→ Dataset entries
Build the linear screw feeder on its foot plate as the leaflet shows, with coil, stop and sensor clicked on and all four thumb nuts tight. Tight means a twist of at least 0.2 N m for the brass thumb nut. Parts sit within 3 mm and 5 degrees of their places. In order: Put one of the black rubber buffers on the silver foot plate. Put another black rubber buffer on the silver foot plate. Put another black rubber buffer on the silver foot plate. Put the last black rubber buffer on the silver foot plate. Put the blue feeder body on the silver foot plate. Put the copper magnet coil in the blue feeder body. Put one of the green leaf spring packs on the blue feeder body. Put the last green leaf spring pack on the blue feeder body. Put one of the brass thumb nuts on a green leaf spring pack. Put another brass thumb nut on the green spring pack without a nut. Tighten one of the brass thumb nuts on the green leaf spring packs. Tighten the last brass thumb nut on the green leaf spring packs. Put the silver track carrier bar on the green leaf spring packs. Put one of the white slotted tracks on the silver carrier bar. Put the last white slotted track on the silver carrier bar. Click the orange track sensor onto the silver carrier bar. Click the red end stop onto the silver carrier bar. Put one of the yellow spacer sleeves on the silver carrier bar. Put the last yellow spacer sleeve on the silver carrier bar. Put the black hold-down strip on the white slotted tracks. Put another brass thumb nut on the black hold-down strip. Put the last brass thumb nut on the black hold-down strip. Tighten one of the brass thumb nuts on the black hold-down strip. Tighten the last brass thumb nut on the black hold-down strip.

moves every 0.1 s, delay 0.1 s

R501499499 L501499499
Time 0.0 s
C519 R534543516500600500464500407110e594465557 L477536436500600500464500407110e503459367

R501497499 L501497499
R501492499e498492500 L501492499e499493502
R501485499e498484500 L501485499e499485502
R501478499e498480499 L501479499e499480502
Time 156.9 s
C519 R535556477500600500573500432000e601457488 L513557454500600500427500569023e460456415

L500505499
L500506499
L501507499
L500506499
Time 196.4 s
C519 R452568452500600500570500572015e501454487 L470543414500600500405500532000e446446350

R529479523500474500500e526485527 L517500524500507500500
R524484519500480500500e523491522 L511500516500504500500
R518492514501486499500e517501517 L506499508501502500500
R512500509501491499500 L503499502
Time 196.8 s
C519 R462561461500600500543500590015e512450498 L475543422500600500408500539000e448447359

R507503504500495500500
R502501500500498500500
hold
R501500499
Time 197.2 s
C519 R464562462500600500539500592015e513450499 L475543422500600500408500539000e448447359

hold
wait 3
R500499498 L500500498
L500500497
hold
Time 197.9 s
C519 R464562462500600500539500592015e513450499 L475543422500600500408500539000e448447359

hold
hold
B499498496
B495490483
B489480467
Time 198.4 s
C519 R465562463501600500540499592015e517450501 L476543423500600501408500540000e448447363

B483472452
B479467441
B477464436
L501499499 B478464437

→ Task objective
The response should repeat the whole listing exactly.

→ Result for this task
Build the linear screw feeder on its foot plate as the leaflet shows, with coil, stop and sensor clicked on and all four thumb nuts tight. Tight means a twist of at least 0.2 N m for the brass thumb nut. Parts sit within 3 mm and 5 degrees of their places. In order: Put one of the black rubber buffers on the silver foot plate. Put another black rubber buffer on the silver foot plate. Put another black rubber buffer on the silver foot plate. Put the last black rubber buffer on the silver foot plate. Put the blue feeder body on the silver foot plate. Put the copper magnet coil in the blue feeder body. Put one of the green leaf spring packs on the blue feeder body. Put the last green leaf spring pack on the blue feeder body. Put one of the brass thumb nuts on a green leaf spring pack. Put another brass thumb nut on the green spring pack without a nut. Tighten one of the brass thumb nuts on the green leaf spring packs. Tighten the last brass thumb nut on the green leaf spring packs. Put the silver track carrier bar on the green leaf spring packs. Put one of the white slotted tracks on the silver carrier bar. Put the last white slotted track on the silver carrier bar. Click the orange track sensor onto the silver carrier bar. Click the red end stop onto the silver carrier bar. Put one of the yellow spacer sleeves on the silver carrier bar. Put the last yellow spacer sleeve on the silver carrier bar. Put the black hold-down strip on the white slotted tracks. Put another brass thumb nut on the black hold-down strip. Put the last brass thumb nut on the black hold-down strip. Tighten one of the brass thumb nuts on the black hold-down strip. Tighten the last brass thumb nut on the black hold-down strip.

moves every 0.1 s, delay 0.1 s

R501499499 L501499499
Time 0.0 s
C519 R534543516500600500464500407110e594465557 L477536436500600500464500407110e503459367

R501497499 L501497499
R501492499e498492500 L501492499e499493502
R501485499e498484500 L501485499e499485502
R501478499e498480499 L501479499e499480502
Time 156.9 s
C519 R535556477500600500573500432000e601457488 L513557454500600500427500569023e460456415

L500505499
L500506499
L501507499
L500506499
Time 196.4 s
C519 R452568452500600500570500572015e501454487 L470543414500600500405500532000e446446350

R529479523500474500500e526485527 L517500524500507500500
R524484519500480500500e523491522 L511500516500504500500
R518492514501486499500e517501517 L506499508501502500500
R512500509501491499500 L503499502
Time 196.8 s
C519 R462561461500600500543500590015e512450498 L475543422500600500408500539000e448447359

R507503504500495500500
R502501500500498500500
hold
R501500499
Time 197.2 s
C519 R464562462500600500539500592015e513450499 L475543422500600500408500539000e448447359

hold
wait 3
R500499498 L500500498
L500500497
hold
Time 197.9 s
C519 R464562462500600500539500592015e513450499 L475543422500600500408500539000e448447359

hold
hold
B499498496
B495490483
B489480467
Time 198.4 s
C519 R465562463501600500540499592015e517450501 L476543423500600501408500540000e448447363

B483472452
B479467441
B477464436
L501499499 B478464437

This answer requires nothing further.